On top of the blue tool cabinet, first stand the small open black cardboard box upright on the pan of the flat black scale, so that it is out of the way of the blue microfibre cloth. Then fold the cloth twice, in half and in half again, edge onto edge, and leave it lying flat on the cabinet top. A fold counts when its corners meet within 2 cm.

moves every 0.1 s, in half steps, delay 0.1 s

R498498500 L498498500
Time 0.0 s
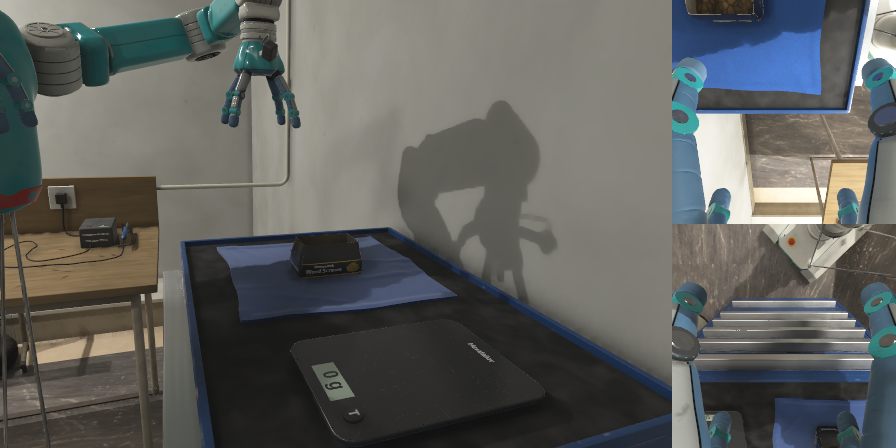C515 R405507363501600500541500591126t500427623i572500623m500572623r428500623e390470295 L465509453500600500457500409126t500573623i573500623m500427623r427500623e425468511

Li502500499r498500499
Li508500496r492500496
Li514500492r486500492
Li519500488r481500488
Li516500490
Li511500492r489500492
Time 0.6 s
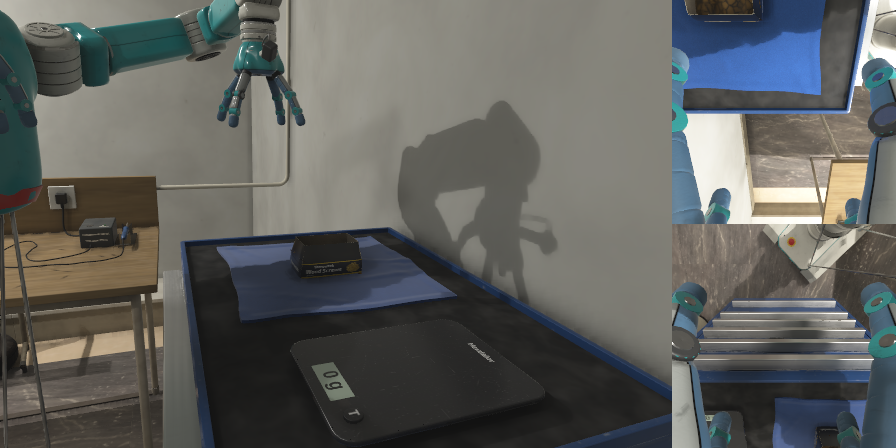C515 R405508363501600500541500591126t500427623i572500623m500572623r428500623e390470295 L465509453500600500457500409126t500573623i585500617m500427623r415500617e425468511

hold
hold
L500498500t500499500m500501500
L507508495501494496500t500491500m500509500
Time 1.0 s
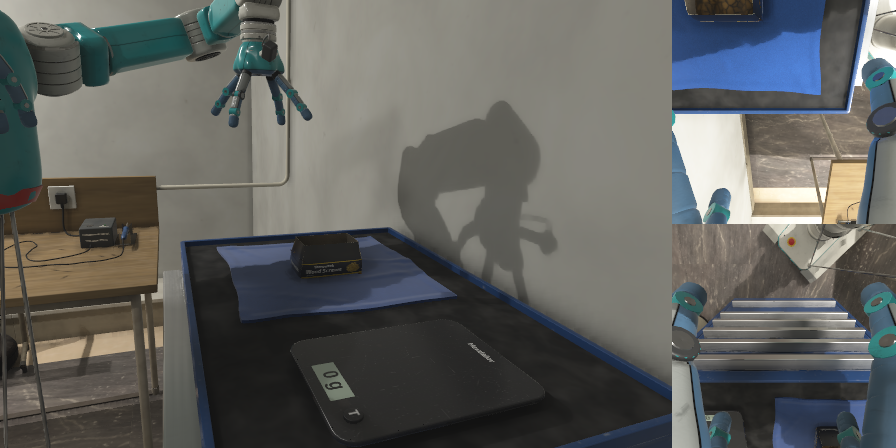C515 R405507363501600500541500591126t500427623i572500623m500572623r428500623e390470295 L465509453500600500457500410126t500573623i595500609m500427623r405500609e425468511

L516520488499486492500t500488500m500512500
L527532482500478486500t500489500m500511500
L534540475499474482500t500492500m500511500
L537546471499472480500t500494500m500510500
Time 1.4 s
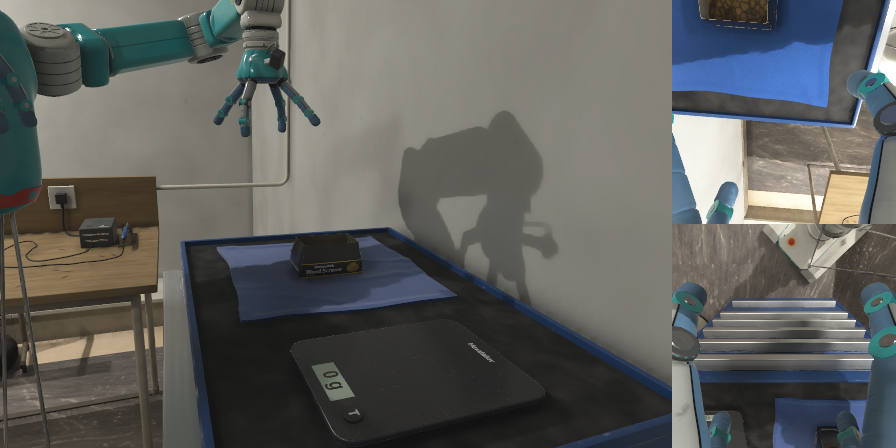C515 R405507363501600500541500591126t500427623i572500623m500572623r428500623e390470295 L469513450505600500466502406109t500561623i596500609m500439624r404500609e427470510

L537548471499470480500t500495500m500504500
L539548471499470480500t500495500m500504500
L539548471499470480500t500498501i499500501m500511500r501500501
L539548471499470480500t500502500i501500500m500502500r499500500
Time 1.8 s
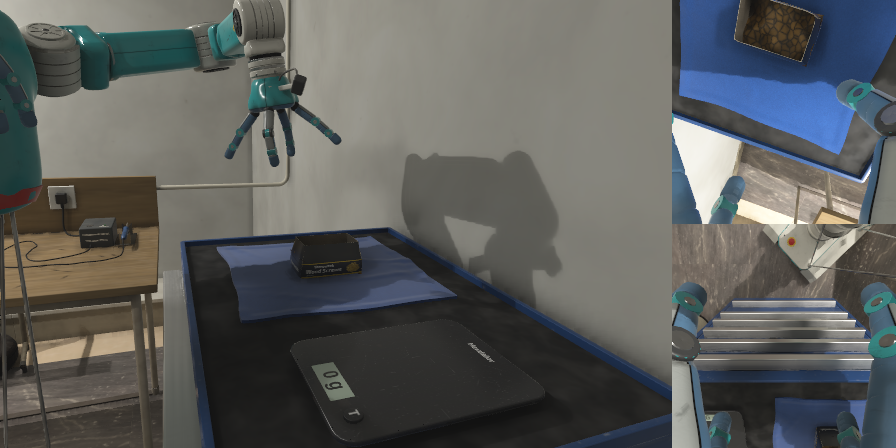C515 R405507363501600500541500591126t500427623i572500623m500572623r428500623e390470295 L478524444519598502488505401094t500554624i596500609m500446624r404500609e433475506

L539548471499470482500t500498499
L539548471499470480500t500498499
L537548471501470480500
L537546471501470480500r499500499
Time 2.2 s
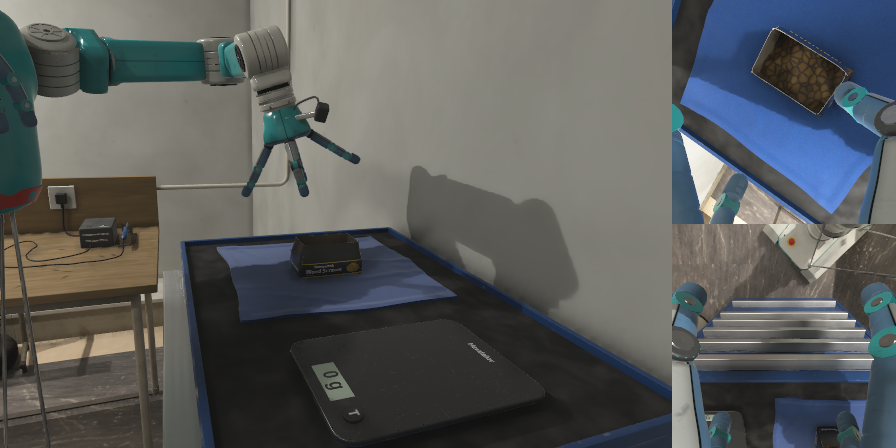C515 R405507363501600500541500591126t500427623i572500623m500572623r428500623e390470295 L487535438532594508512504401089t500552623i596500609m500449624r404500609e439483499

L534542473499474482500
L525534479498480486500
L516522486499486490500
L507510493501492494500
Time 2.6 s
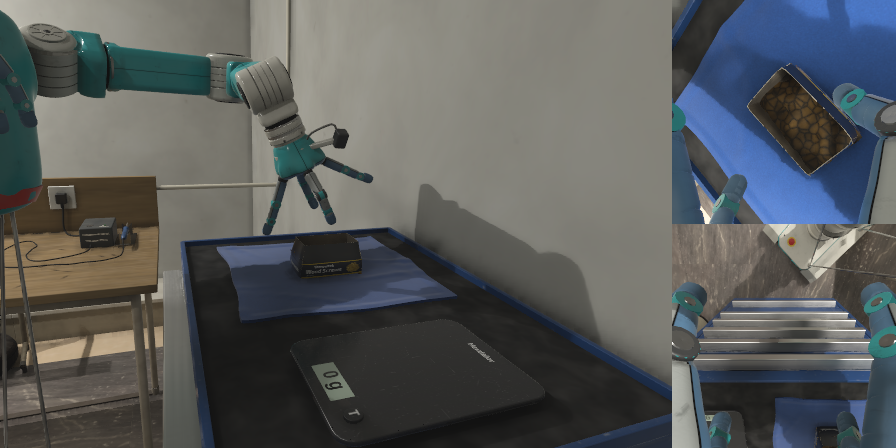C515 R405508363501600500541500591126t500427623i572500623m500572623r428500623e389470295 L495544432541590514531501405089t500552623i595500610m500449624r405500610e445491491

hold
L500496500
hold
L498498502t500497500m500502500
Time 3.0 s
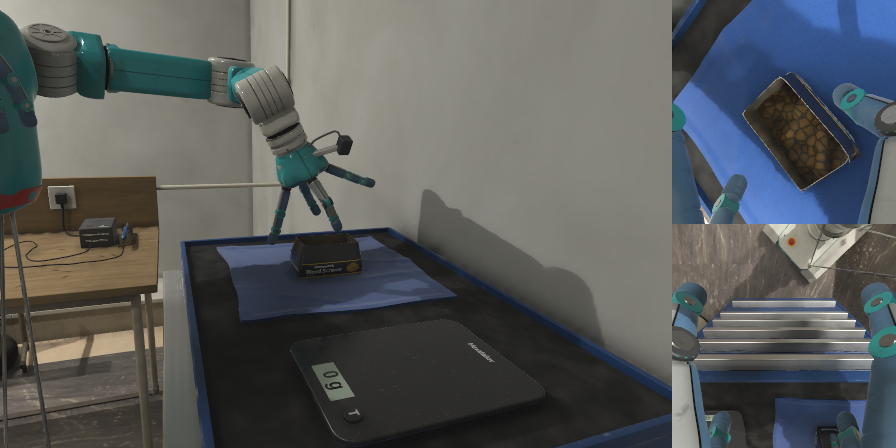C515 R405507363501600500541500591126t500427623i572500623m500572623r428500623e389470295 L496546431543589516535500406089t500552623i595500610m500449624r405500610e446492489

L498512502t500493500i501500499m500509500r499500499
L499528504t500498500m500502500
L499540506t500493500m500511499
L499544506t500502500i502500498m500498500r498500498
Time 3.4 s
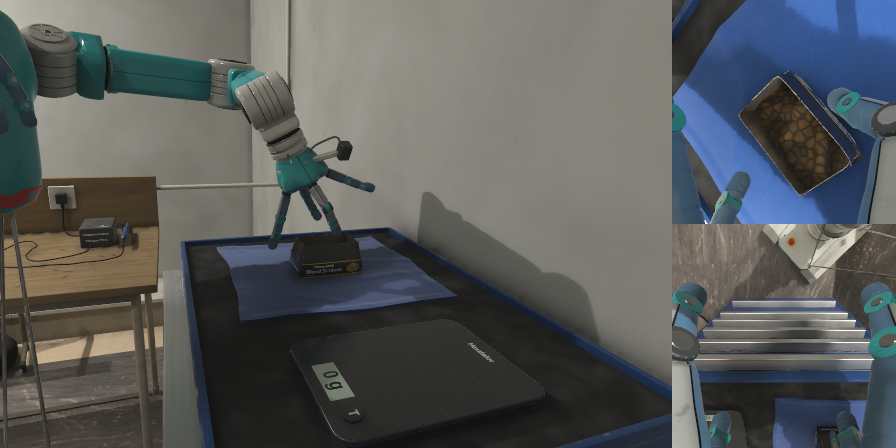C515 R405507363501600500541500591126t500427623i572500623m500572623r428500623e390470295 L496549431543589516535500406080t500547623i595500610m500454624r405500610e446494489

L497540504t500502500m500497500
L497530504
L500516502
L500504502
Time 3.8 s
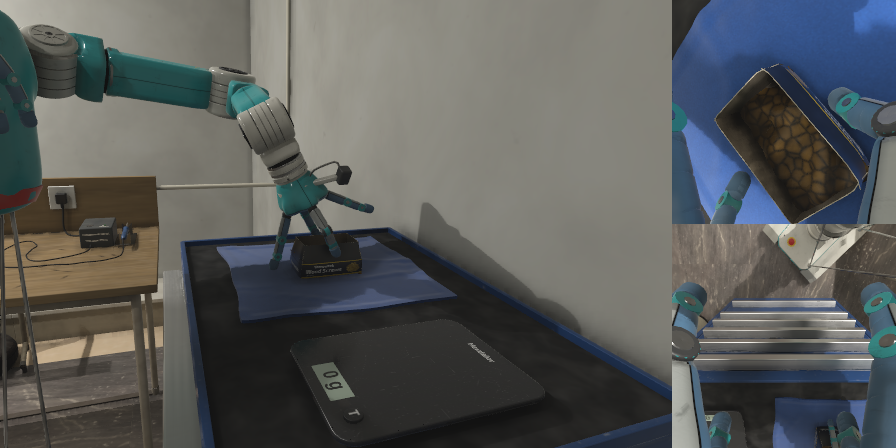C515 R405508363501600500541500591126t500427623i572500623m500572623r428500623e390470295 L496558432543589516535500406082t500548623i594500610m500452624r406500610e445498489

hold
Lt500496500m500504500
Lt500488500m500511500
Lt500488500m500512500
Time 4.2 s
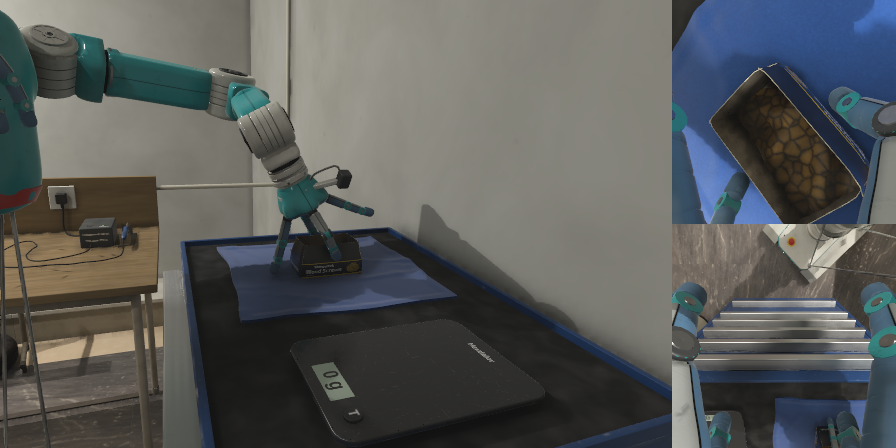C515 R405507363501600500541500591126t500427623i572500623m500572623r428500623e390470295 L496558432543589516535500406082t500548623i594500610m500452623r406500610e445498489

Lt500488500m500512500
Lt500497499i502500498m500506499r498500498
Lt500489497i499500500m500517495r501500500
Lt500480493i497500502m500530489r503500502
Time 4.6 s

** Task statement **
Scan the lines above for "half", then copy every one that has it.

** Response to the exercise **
On top of the blue tool cabinet, first stand the small open black cardboard box upright on the pan of the flat black scale, so that it is out of the way of the blue microfibre cloth. Then fold the cloth twice, in half and in half again, edge onto edge, and leave it lying flat on the cabinet top. A fold counts when its corners meet within 2 cm.
moves every 0.1 s, in half steps, delay 0.1 s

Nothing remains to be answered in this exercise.